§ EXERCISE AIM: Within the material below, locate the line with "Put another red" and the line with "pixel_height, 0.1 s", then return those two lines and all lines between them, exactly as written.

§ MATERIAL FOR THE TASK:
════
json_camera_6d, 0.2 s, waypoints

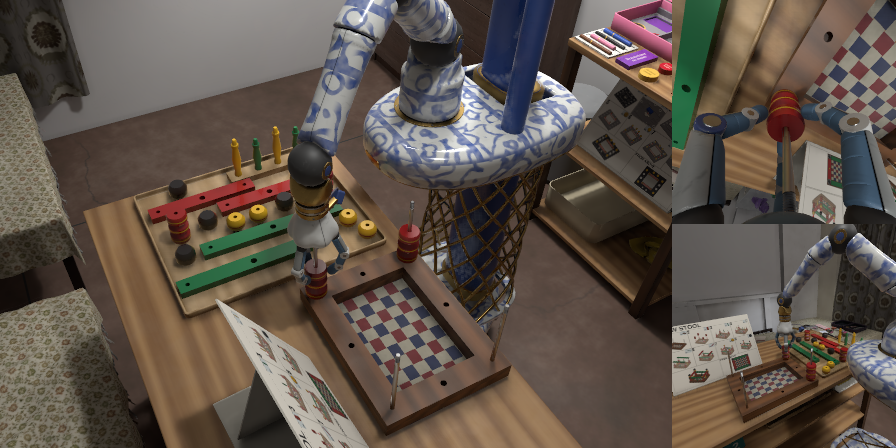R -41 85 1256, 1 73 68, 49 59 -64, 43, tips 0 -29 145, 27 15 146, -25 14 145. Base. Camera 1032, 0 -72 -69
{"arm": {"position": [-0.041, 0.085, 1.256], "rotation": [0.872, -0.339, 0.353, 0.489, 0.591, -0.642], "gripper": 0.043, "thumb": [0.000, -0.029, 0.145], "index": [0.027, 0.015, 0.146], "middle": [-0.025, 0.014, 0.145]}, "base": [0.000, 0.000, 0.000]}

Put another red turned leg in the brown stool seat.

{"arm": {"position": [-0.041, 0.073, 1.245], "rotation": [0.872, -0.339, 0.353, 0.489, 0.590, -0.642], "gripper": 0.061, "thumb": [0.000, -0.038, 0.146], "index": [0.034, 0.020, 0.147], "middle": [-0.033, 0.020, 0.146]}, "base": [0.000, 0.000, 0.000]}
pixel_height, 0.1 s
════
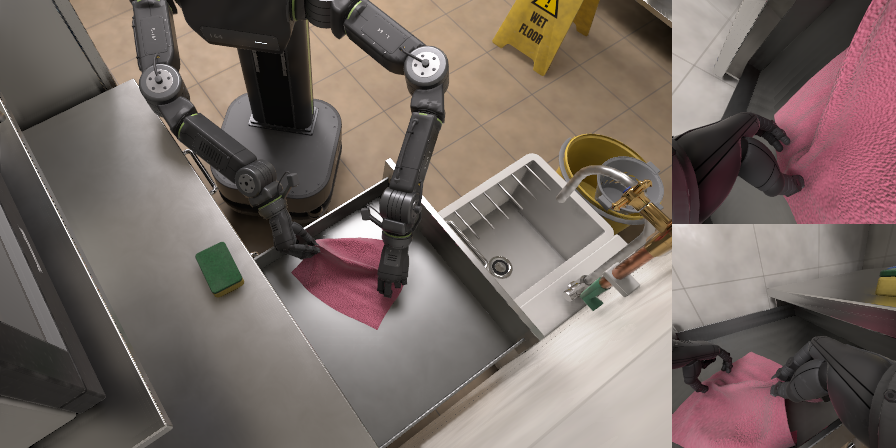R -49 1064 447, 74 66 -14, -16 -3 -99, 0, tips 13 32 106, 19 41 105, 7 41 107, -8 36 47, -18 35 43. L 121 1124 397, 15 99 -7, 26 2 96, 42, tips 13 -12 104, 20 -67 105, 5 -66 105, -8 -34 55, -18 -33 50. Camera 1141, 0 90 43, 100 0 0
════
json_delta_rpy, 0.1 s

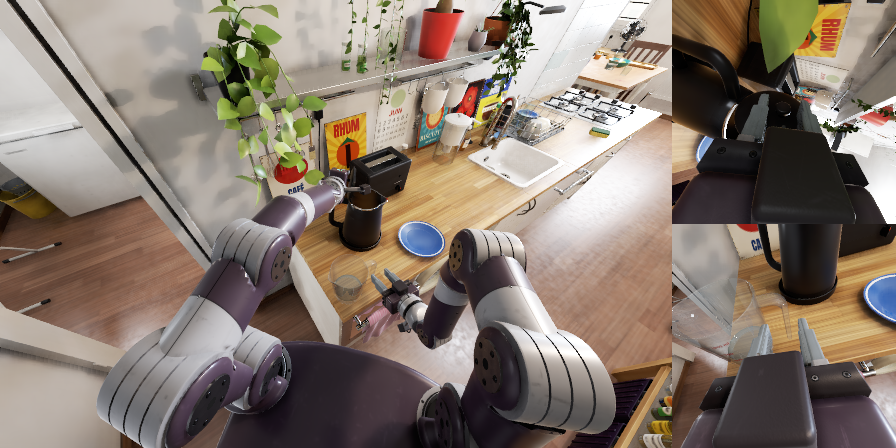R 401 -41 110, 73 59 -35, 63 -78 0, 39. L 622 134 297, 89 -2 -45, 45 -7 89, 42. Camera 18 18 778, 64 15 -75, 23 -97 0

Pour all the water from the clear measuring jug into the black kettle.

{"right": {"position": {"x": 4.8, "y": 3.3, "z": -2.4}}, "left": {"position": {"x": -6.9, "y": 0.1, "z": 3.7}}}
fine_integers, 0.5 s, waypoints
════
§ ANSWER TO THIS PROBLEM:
Put another red turned leg in the brown stool seat.

{"arm": {"position": [-0.041, 0.073, 1.245], "rotation": [0.872, -0.339, 0.353, 0.489, 0.590, -0.642], "gripper": 0.061, "thumb": [0.000, -0.038, 0.146], "index": [0.034, 0.020, 0.147], "middle": [-0.033, 0.020, 0.146]}, "base": [0.000, 0.000, 0.000]}
pixel_height, 0.1 s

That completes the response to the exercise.